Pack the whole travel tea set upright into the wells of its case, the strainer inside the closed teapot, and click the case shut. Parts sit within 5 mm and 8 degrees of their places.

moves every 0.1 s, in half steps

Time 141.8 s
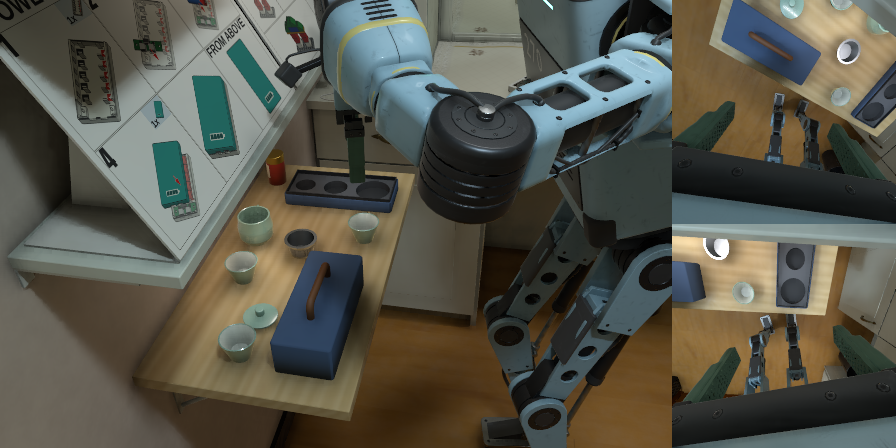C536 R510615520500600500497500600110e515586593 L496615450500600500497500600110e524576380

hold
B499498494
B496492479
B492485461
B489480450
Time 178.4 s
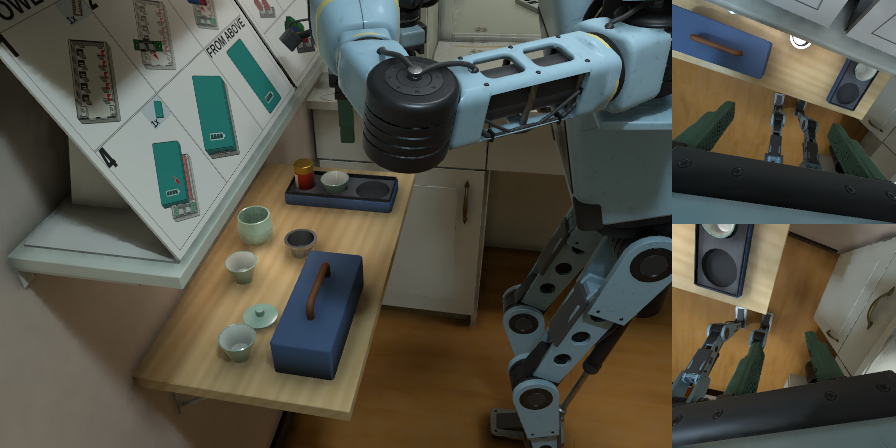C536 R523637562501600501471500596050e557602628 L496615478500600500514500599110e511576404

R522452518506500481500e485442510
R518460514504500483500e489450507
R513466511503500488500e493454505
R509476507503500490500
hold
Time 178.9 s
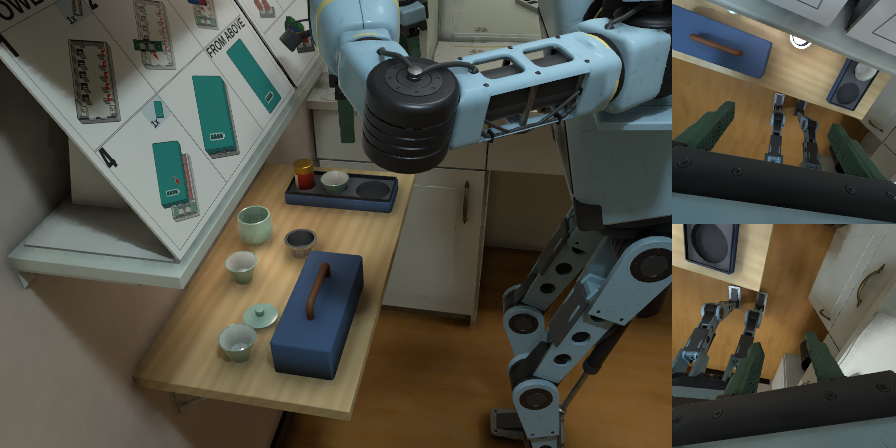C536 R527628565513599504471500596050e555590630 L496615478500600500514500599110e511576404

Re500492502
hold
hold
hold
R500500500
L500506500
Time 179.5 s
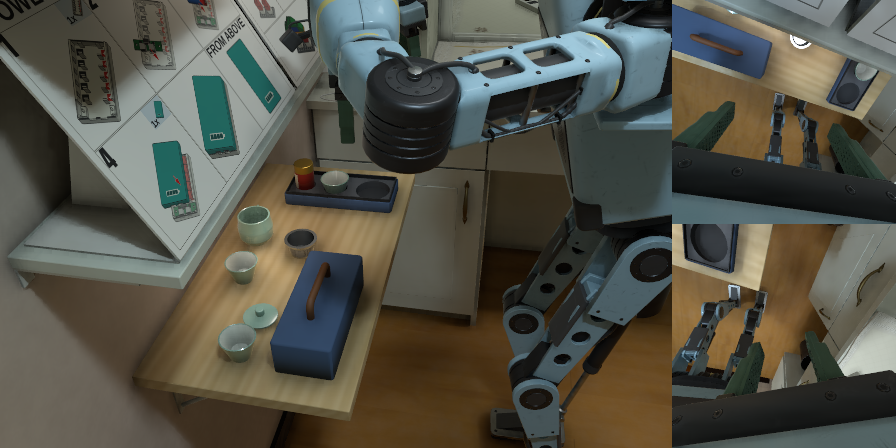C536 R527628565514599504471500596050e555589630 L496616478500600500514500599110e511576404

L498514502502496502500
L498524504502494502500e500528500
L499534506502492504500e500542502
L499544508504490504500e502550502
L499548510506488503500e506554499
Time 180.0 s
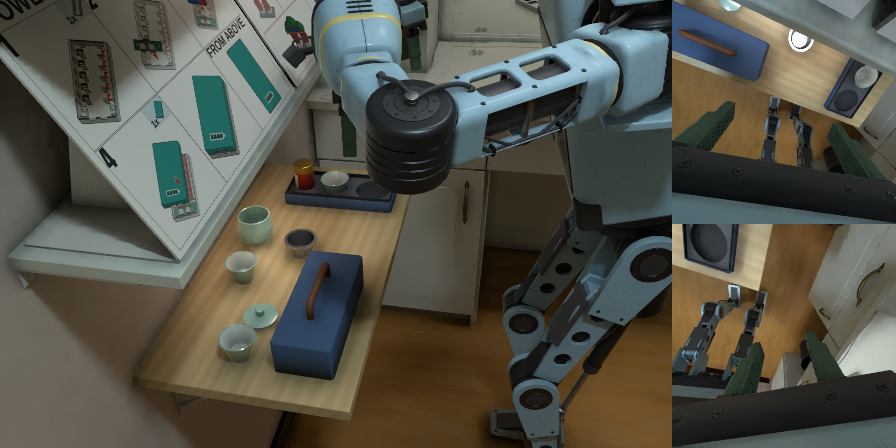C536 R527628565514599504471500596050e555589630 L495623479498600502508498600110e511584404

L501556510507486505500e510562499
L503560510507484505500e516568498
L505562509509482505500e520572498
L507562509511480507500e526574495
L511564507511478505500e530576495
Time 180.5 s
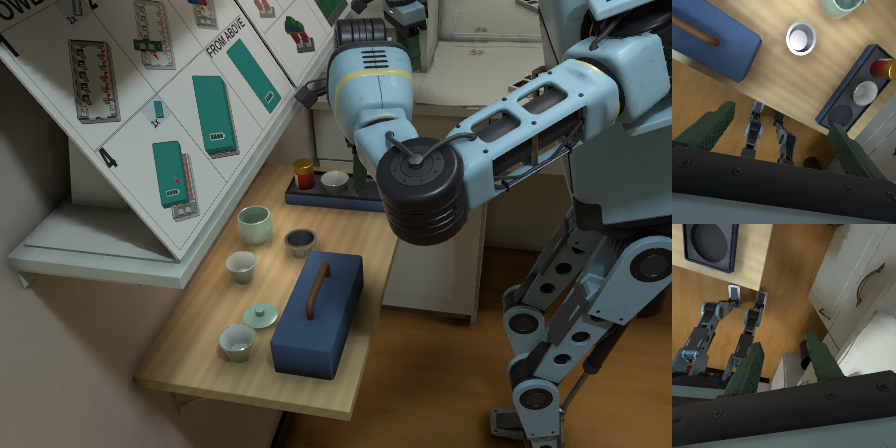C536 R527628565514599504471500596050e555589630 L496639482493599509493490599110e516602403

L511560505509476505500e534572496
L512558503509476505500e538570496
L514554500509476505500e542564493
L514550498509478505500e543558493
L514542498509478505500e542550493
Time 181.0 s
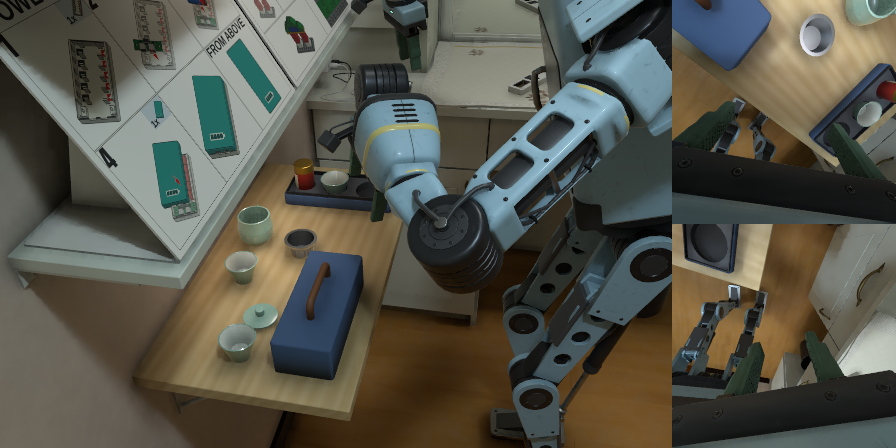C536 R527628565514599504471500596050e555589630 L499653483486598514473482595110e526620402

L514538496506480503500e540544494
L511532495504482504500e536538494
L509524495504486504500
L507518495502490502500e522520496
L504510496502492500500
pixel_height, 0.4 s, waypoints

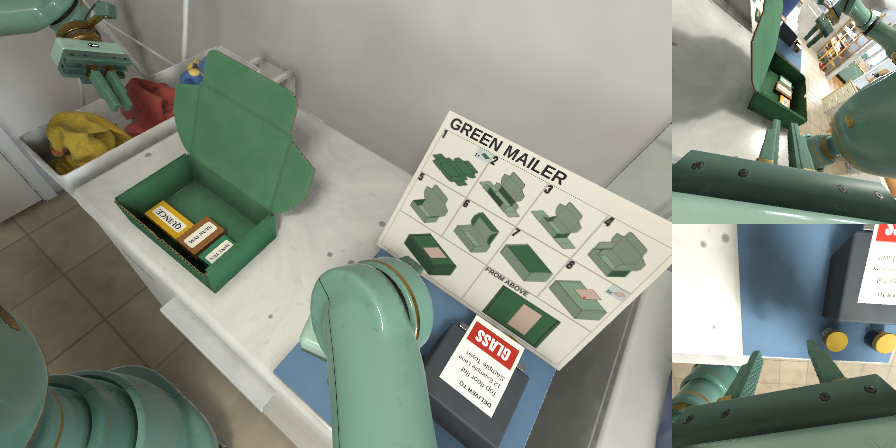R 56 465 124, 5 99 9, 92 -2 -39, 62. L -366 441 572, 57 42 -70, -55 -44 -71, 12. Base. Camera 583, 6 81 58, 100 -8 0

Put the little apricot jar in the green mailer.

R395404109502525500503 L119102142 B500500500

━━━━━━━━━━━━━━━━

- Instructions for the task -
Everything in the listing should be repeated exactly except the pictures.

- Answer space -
Pack the whole travel tea set upright into the wells of its case, the strainer inside the closed teapot, and click the case shut. Parts sit within 5 mm and 8 degrees of their places.

moves every 0.1 s, in half steps

Time 141.8 s
C536 R510615520500600500497500600110e515586593 L496615450500600500497500600110e524576380

hold
B499498494
B496492479
B492485461
B489480450
Time 178.4 s
C536 R523637562501600501471500596050e557602628 L496615478500600500514500599110e511576404

R522452518506500481500e485442510
R518460514504500483500e489450507
R513466511503500488500e493454505
R509476507503500490500
hold
Time 178.9 s
C536 R527628565513599504471500596050e555590630 L496615478500600500514500599110e511576404

Re500492502
hold
hold
hold
R500500500
L500506500
Time 179.5 s
C536 R527628565514599504471500596050e555589630 L496616478500600500514500599110e511576404

L498514502502496502500
L498524504502494502500e500528500
L499534506502492504500e500542502
L499544508504490504500e502550502
L499548510506488503500e506554499
Time 180.0 s
C536 R527628565514599504471500596050e555589630 L495623479498600502508498600110e511584404

L501556510507486505500e510562499
L503560510507484505500e516568498
L505562509509482505500e520572498
L507562509511480507500e526574495
L511564507511478505500e530576495
Time 180.5 s
C536 R527628565514599504471500596050e555589630 L496639482493599509493490599110e516602403

L511560505509476505500e534572496
L512558503509476505500e538570496
L514554500509476505500e542564493
L514550498509478505500e543558493
L514542498509478505500e542550493
Time 181.0 s
C536 R527628565514599504471500596050e555589630 L499653483486598514473482595110e526620402

L514538496506480503500e540544494
L511532495504482504500e536538494
L509524495504486504500
L507518495502490502500e522520496
L504510496502492500500
pixel_height, 0.4 s, waypoints

R 56 465 124, 5 99 9, 92 -2 -39, 62. L -366 441 572, 57 42 -70, -55 -44 -71, 12. Base. Camera 583, 6 81 58, 100 -8 0

Put the little apricot jar in the green mailer.

R395404109502525500503 L119102142 B500500500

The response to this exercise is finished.